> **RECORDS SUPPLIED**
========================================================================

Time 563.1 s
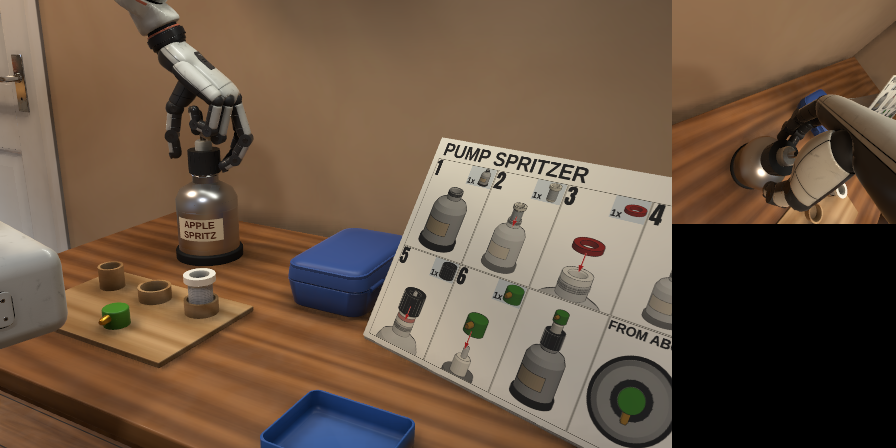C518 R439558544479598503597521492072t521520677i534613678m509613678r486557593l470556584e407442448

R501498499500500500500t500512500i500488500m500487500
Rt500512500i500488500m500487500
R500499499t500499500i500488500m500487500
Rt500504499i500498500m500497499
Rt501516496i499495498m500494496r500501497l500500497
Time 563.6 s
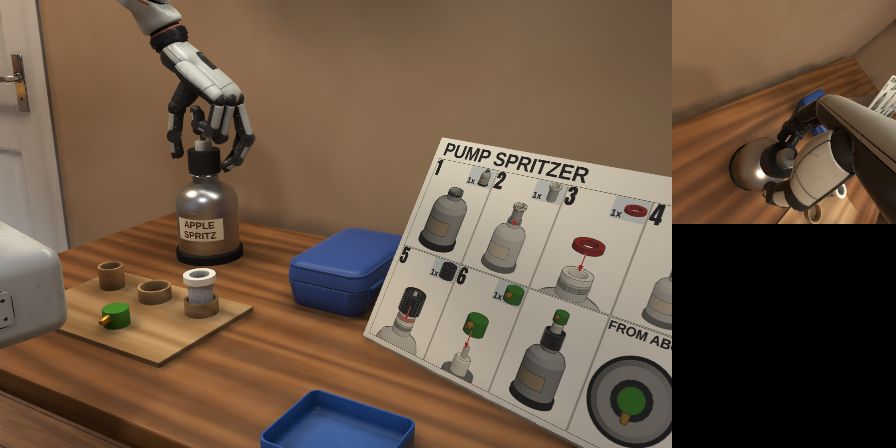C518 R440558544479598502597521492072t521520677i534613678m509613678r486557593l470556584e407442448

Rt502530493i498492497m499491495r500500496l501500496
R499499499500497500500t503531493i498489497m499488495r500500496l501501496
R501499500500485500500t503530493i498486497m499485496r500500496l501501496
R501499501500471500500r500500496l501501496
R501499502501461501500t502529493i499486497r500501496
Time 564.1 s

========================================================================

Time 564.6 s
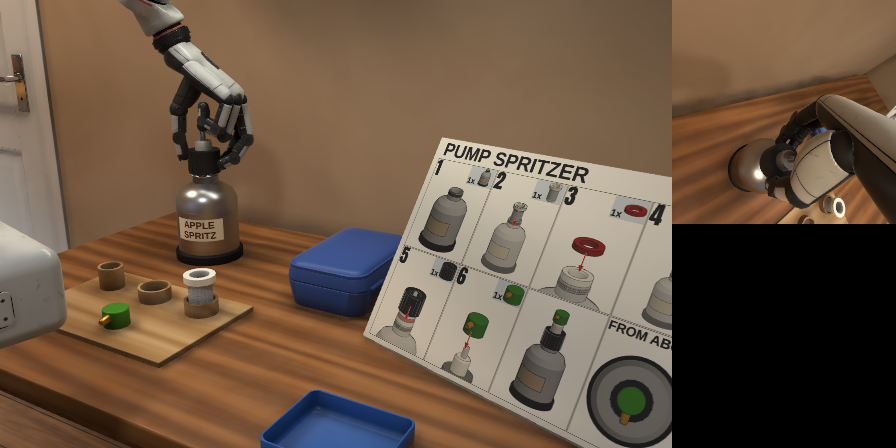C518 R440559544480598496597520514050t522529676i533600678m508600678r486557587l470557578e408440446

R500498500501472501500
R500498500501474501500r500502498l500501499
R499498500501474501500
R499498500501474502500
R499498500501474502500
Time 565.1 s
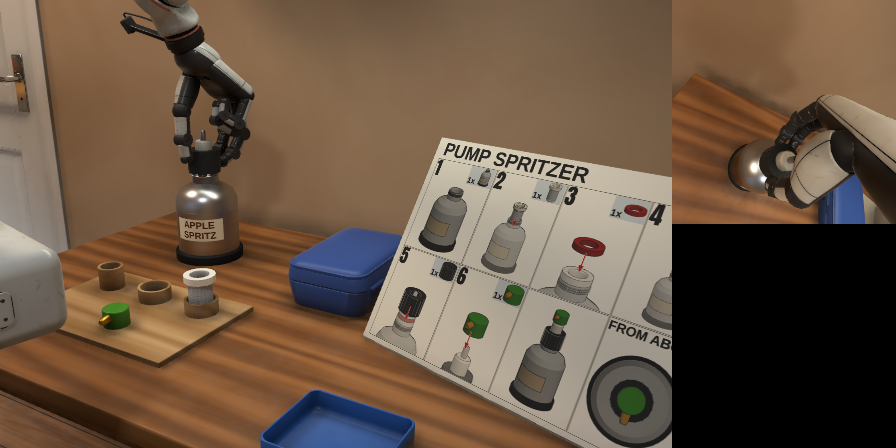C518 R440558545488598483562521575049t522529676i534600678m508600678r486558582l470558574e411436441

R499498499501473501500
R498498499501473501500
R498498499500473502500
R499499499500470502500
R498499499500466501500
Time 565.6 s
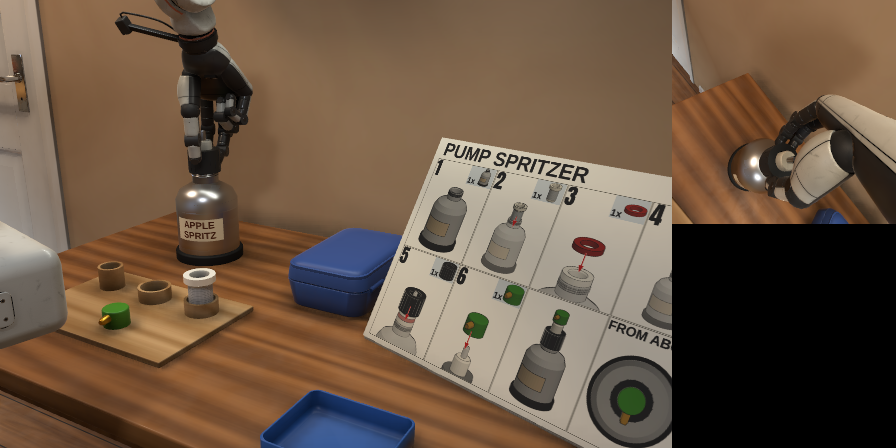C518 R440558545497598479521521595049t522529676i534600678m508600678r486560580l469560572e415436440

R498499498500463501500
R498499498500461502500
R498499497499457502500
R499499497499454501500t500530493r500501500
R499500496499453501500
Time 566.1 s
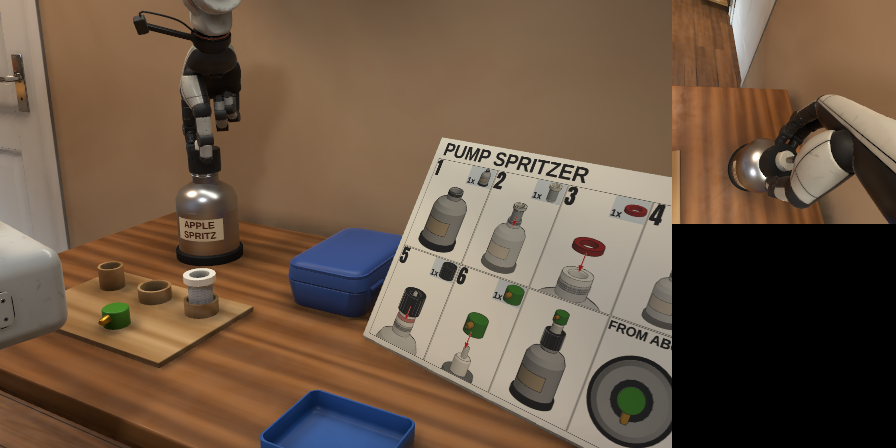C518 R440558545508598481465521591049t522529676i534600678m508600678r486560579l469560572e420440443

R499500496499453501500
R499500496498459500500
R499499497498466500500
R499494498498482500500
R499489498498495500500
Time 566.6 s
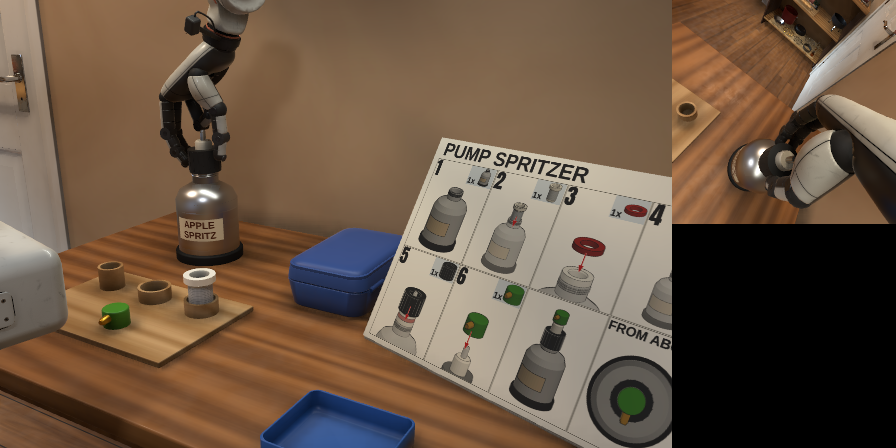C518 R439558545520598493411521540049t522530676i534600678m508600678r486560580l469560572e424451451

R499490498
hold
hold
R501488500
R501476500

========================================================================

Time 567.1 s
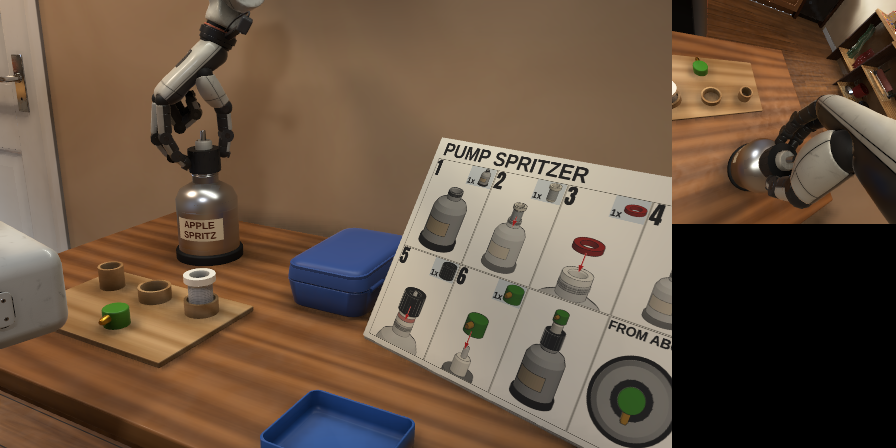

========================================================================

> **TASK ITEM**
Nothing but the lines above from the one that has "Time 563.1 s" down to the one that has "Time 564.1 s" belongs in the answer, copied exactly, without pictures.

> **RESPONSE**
Time 563.1 s
C518 R439558544479598503597521492072t521520677i534613678m509613678r486557593l470556584e407442448

R501498499500500500500t500512500i500488500m500487500
Rt500512500i500488500m500487500
R500499499t500499500i500488500m500487500
Rt500504499i500498500m500497499
Rt501516496i499495498m500494496r500501497l500500497
Time 563.6 s
C518 R440558544479598502597521492072t521520677i534613678m509613678r486557593l470556584e407442448

Rt502530493i498492497m499491495r500500496l501500496
R499499499500497500500t503531493i498489497m499488495r500500496l501501496
R501499500500485500500t503530493i498486497m499485496r500500496l501501496
R501499501500471500500r500500496l501501496
R501499502501461501500t502529493i499486497r500501496
Time 564.1 s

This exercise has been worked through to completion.